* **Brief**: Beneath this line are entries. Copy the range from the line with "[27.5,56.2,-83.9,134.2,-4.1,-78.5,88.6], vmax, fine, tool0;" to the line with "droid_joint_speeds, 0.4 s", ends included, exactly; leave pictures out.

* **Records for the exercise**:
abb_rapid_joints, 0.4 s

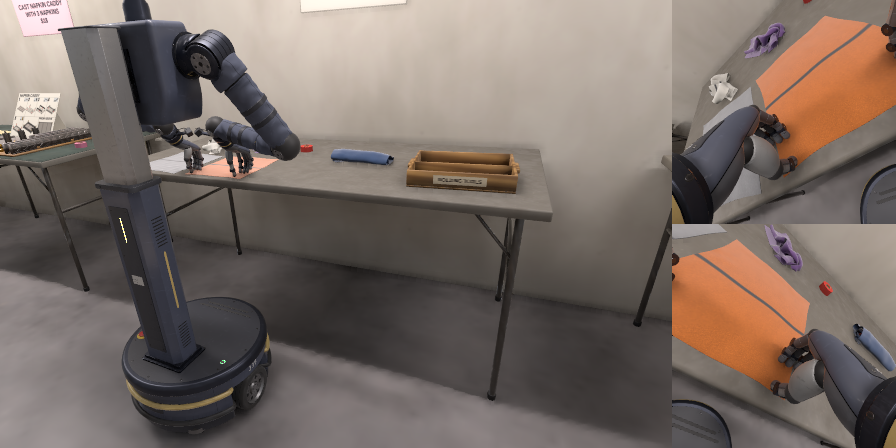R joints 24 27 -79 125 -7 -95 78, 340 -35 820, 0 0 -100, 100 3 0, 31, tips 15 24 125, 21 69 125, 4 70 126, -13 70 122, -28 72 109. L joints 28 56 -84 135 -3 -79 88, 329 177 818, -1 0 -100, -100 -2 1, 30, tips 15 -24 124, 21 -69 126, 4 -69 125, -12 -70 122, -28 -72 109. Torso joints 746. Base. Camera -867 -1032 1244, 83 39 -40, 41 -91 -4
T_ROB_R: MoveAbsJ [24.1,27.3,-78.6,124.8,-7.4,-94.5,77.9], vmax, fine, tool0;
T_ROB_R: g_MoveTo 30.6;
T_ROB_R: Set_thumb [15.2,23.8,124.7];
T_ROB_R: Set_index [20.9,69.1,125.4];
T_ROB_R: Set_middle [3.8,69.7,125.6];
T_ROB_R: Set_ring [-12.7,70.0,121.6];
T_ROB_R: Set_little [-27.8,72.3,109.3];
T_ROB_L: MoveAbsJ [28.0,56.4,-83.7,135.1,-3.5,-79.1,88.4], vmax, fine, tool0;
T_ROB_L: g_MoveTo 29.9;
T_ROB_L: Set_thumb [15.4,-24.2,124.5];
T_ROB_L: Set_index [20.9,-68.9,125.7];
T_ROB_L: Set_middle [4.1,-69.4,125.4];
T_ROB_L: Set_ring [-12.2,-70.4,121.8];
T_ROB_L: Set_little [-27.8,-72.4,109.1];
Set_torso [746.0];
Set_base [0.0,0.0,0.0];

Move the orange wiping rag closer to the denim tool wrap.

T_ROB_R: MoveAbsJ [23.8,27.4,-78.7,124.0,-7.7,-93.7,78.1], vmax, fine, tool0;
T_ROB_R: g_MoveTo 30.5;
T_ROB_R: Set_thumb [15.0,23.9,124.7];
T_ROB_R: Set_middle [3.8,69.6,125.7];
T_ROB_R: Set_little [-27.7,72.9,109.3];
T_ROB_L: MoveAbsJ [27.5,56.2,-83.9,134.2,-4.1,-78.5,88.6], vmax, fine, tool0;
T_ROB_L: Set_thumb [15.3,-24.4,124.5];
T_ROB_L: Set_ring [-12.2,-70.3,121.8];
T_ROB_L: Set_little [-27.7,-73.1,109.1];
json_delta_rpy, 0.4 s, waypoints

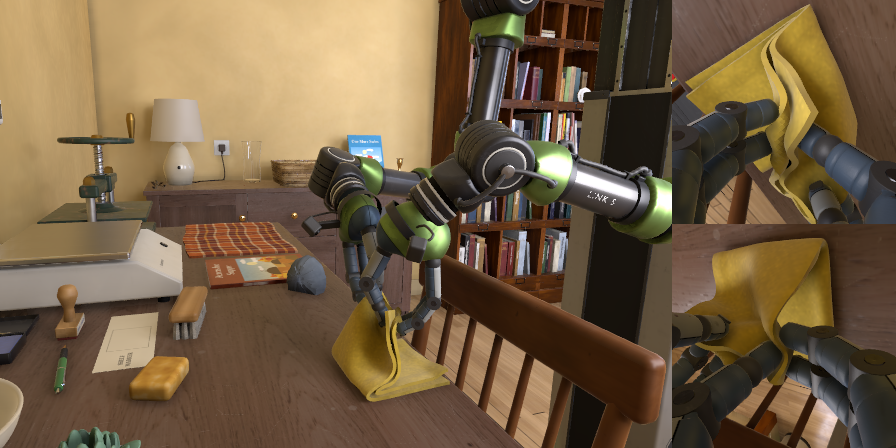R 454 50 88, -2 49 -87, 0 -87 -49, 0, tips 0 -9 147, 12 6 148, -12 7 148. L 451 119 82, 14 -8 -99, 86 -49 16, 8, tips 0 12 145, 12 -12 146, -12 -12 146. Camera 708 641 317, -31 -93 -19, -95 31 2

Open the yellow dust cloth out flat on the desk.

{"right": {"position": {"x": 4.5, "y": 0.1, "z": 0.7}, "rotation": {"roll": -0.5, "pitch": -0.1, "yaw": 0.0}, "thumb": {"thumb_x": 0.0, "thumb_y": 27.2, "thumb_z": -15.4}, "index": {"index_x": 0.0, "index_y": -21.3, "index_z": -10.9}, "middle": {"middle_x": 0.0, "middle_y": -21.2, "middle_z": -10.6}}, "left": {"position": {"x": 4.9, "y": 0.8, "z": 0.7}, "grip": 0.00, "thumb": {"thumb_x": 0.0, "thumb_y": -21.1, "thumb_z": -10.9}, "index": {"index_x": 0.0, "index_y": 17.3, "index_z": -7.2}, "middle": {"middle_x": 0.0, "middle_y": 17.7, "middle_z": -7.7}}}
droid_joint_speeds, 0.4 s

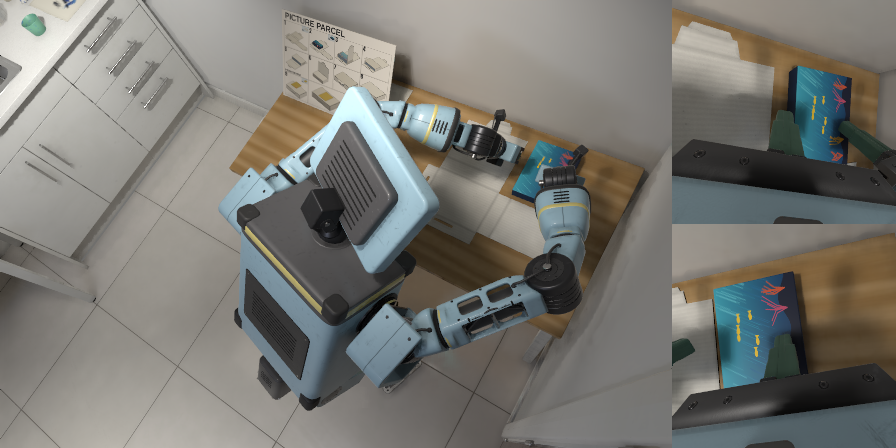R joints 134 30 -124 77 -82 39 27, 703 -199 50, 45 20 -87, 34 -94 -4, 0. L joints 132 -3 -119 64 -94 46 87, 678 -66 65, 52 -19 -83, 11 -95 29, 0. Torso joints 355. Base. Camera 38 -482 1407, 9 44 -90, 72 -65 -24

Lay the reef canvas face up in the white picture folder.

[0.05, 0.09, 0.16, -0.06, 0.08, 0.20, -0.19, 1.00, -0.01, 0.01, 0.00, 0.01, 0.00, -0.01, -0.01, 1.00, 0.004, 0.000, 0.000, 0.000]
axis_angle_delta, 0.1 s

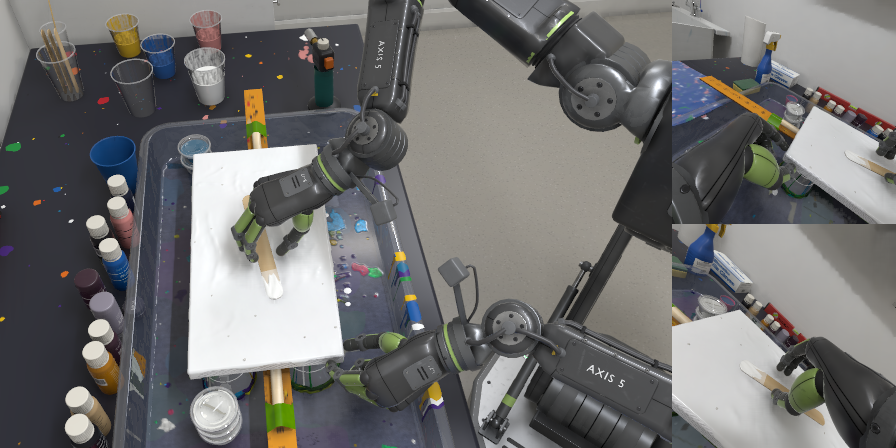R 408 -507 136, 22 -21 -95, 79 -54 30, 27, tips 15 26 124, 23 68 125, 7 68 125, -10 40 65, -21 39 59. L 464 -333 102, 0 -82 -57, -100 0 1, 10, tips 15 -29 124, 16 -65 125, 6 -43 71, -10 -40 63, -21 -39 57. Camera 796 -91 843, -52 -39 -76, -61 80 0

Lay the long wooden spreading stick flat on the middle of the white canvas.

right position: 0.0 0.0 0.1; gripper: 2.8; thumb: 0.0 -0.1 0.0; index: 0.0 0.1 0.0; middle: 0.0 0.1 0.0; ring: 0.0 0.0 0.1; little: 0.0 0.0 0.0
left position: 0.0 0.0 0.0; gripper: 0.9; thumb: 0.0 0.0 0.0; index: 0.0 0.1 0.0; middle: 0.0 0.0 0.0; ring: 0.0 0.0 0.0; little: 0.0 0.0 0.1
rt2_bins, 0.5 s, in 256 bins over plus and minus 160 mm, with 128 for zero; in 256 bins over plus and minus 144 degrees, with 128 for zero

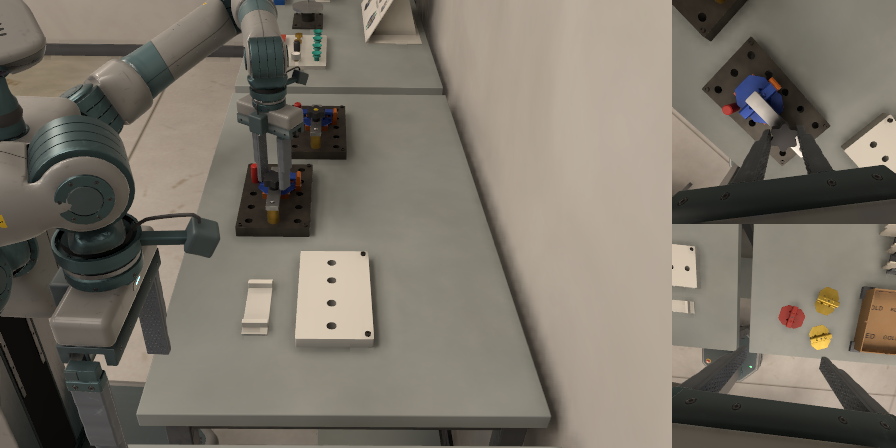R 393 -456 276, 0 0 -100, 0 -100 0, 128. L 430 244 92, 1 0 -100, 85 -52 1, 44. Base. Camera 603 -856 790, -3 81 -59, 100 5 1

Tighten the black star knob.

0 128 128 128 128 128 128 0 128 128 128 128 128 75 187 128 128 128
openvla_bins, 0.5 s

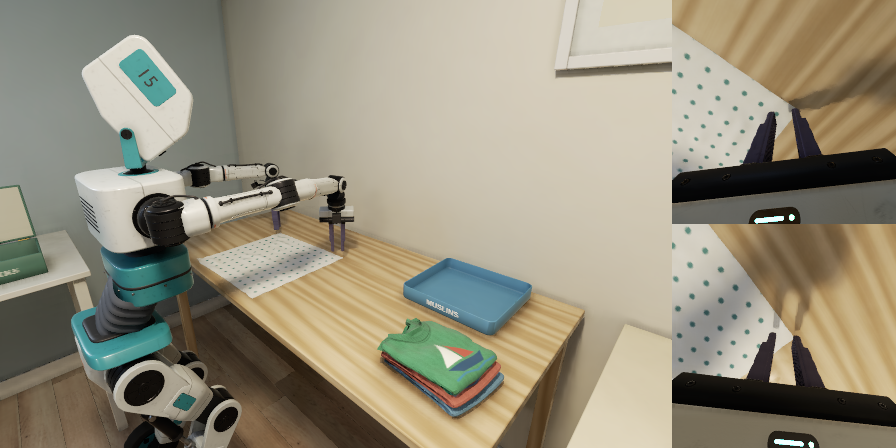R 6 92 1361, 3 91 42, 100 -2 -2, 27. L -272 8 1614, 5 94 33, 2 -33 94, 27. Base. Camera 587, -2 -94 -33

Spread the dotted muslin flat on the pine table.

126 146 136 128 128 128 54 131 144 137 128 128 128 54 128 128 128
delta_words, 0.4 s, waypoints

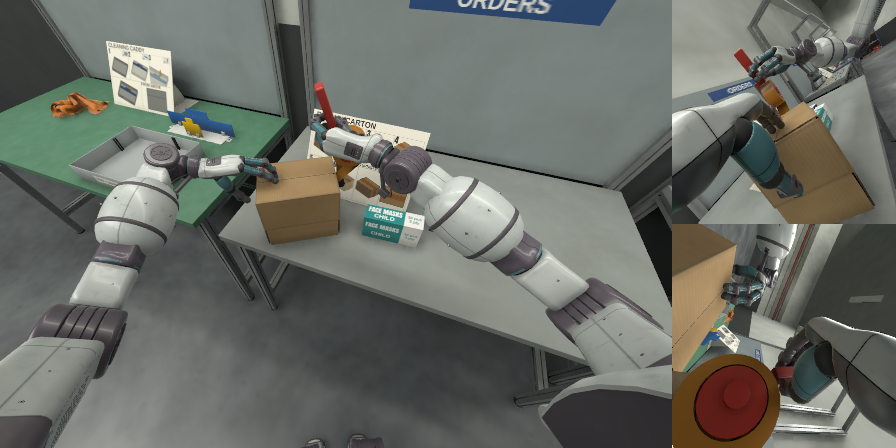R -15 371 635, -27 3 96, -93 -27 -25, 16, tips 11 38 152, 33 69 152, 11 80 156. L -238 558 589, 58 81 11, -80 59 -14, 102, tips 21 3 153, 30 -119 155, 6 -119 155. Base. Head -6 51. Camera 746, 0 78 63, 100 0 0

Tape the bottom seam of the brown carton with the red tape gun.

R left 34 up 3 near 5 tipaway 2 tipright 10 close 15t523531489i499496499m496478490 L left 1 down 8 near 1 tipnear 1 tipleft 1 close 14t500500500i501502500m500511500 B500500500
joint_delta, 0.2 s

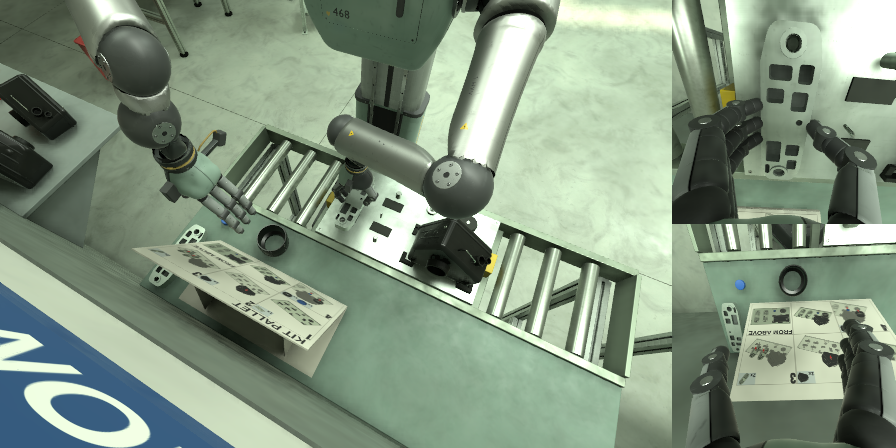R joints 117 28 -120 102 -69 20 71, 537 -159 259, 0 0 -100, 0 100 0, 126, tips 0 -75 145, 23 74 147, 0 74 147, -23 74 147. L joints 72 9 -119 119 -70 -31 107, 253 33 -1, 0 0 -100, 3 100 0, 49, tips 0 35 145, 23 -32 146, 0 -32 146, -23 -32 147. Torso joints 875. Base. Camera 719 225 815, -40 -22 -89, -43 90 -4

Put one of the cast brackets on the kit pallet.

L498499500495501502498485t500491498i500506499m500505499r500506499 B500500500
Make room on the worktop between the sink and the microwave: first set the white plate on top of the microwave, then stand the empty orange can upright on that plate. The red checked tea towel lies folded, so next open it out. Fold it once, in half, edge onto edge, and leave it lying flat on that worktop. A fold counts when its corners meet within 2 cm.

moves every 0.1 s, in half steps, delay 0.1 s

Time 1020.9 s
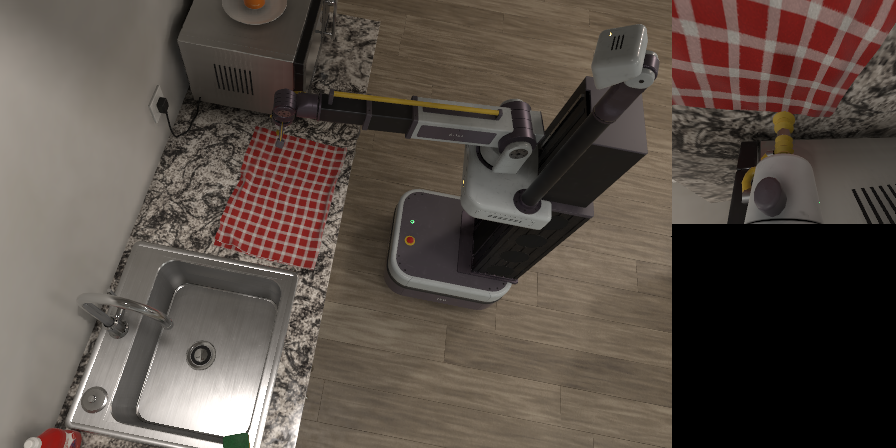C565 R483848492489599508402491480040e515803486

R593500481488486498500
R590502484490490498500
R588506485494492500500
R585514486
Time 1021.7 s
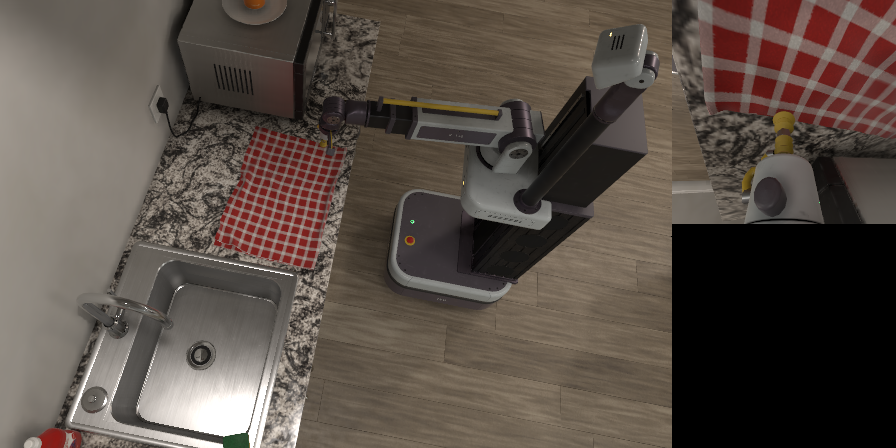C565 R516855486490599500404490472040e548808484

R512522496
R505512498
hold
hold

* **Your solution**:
T_ROB_L: MoveAbsJ [27.5,56.2,-83.9,134.2,-4.1,-78.5,88.6], vmax, fine, tool0;
T_ROB_L: Set_thumb [15.3,-24.4,124.5];
T_ROB_L: Set_ring [-12.2,-70.3,121.8];
T_ROB_L: Set_little [-27.7,-73.1,109.1];
json_delta_rpy, 0.4 s, waypoints

R 454 50 88, -2 49 -87, 0 -87 -49, 0, tips 0 -9 147, 12 6 148, -12 7 148. L 451 119 82, 14 -8 -99, 86 -49 16, 8, tips 0 12 145, 12 -12 146, -12 -12 146. Camera 708 641 317, -31 -93 -19, -95 31 2

Open the yellow dust cloth out flat on the desk.

{"right": {"position": {"x": 4.5, "y": 0.1, "z": 0.7}, "rotation": {"roll": -0.5, "pitch": -0.1, "yaw": 0.0}, "thumb": {"thumb_x": 0.0, "thumb_y": 27.2, "thumb_z": -15.4}, "index": {"index_x": 0.0, "index_y": -21.3, "index_z": -10.9}, "middle": {"middle_x": 0.0, "middle_y": -21.2, "middle_z": -10.6}}, "left": {"position": {"x": 4.9, "y": 0.8, "z": 0.7}, "grip": 0.00, "thumb": {"thumb_x": 0.0, "thumb_y": -21.1, "thumb_z": -10.9}, "index": {"index_x": 0.0, "index_y": 17.3, "index_z": -7.2}, "middle": {"middle_x": 0.0, "middle_y": 17.7, "middle_z": -7.7}}}
droid_joint_speeds, 0.4 s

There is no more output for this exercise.